Three-Month Canadian Bankers' Acceptance Futures (BAX) Enhanced
Amended articles 6804 and 15501 will provide BAX market participants with:
Near term maturities: The addition of two near term contracts expiring in months other than the standard quarterly expirations will provide market participants with a more precise hedging tool to manage their short term interest rates exposure. On March 16, 1998, the April and May serial futures will be listed in addition to the standard BAX June quarterly expiration. Two serial contracts will be listed at all times so that there will always be three consecutive front months listed.
A third year of quarterly contracts: The listing of a third year of quarterly contracts will provide market participants with an extended vehicle across the yield curve. On March 17, 1998, the additional green contract months will refer to the quarterly expirations on June 2000, September 2000, December 2000, and March 2001.
Enhanced strip facilities: A strip is the simultaneous purchase or sale of a series of BAX futures contracts. Market participants will now be permitted to assign equal or different net price changes to each individual contract of a strip as long as they average out to the agreed-upon price of the strip.

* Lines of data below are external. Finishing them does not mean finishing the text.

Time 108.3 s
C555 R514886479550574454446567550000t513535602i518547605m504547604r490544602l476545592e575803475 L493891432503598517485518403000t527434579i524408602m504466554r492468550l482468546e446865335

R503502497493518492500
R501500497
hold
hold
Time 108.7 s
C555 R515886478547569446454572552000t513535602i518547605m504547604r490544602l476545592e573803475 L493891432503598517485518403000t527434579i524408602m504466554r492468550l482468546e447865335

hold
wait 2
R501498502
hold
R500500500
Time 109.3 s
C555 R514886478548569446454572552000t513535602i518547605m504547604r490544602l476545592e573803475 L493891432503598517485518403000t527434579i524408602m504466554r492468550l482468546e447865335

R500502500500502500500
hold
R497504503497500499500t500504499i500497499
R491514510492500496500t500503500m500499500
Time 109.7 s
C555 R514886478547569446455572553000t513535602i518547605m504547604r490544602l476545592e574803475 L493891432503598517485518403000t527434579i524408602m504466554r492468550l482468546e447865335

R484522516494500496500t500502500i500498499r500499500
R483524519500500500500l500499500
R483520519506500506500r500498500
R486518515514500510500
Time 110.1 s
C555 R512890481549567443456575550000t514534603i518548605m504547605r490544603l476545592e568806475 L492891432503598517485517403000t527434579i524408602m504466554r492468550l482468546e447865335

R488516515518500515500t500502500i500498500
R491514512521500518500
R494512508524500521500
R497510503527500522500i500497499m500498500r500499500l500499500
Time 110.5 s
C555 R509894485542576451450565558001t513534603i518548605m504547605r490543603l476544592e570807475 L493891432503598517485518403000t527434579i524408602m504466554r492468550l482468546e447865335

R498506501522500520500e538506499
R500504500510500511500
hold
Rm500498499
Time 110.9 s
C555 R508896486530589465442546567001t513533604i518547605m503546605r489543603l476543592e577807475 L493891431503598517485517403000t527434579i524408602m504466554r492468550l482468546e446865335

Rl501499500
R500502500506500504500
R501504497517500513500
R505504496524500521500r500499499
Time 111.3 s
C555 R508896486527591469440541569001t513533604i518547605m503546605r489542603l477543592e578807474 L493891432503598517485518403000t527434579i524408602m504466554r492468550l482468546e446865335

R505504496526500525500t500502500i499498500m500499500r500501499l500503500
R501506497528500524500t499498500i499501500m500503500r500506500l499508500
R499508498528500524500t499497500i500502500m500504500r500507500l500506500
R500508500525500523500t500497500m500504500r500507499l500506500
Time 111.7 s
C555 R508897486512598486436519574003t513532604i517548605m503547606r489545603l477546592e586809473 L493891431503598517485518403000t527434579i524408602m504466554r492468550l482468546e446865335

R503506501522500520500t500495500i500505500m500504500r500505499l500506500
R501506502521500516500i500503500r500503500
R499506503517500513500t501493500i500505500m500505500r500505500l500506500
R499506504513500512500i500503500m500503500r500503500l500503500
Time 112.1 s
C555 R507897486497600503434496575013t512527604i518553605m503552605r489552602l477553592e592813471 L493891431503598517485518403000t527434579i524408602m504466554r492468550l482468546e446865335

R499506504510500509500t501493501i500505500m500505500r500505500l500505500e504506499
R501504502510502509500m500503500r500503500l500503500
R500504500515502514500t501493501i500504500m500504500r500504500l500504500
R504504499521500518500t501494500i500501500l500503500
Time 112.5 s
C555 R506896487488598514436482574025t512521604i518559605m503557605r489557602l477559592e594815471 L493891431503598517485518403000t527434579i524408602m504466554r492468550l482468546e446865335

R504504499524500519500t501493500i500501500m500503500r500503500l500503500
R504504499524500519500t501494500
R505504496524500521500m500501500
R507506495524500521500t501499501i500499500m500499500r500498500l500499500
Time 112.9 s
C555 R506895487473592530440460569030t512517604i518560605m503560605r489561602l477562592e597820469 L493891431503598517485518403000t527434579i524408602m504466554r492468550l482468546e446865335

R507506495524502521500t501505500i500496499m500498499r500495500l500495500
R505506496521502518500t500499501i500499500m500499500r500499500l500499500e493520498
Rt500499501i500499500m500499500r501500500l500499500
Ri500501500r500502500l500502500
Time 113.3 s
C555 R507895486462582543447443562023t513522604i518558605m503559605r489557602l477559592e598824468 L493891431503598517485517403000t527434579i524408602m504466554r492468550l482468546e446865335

Both counterparties must agree to the assigned price allocations.
The amendments have been incorporated in Volume 2 of the Canadian Stock Exchanges Manual at P.4500-698 and 4500-171. For further information, please contact Leon Bitton, Director, Research and Development, at (514) 871-3583.
Year 2000
Policy I-16 provides that every issuer having securities listed on the Exchange shall make disclosure, in all annual reports sent to shareholders from April 1, 1998 to December 31, 1999, of any material information concerning the information systems issues, related business implications, and uncertainties for the issuer resulting from the year 2000 century change. Any material remedial action that the issuer is taking shall also be disclosed.
The Policy has been reproduced in Volume 2 of the Canadian Stock Exchanges Manual at P.5000-016. For further information, please contact Marie-Anne Selbach, Director, Corporate Services, at (514) 871-3557. Status of Bills
B.C.
Chapter 29 of The Miscellaneous Statutes Amendment Act (No. 3), 1997 amends the Company Act. Assented to on July 28, 1997 but not yet in force.
Manitoba
Chapter 26 of The Corporations Amendment Act was assented to June 28, 1997; in force on proclamation.
Chapter 73 of The Commodity Futures and Consequential Amendments Act was assented to November 19, 1996; in force on proclamation.
Quebec
Bill 187, An Act to again amend the Securities Act, received first reading on December 11, 1997 and second reading on December 19, 1997. Don't Throw Your April LegalWorks CD Away!
Each year, customers using any product in the LegalWorks electronic library will be given a CD that will not expire after the usual 90-day period. The purpose of this is to provide a snapshot of the information as it exists at a certain time. The April update is your annual arch ival collection and is so marked for easy recognition. Please remember to retain it for your records.
Cut-off Dates for New Material
Alberta Securities Commission Bulletin, dated February 27, 1998
British Columbia Securities Commission Weekly Summary 98:12, dated March 20, 1998
The Ontario Gazette, dated March 21, 1998
Ontario Securities Commission Bulletin Volume 21, Issue 12, dated March 27, 1998
Saskatchewan: General Ruling/Order 51-902, dated February 23, 1998
Alberta Exchange revisions to the Policies and Procedures Manual, dated October 1997.
Toronto Futures Exchange Circular TF98-14, dated March 6, 1998, and TF 98-19, dated March 19, 1998
Montreal Exchange Circulars 025-98, dated February 16, 1998; 028-98, dated February 18, 1998; 036-98, dated March 3, 1998, 042-98, dated March 11, 1998; and 043-98, dated March 11, 1998.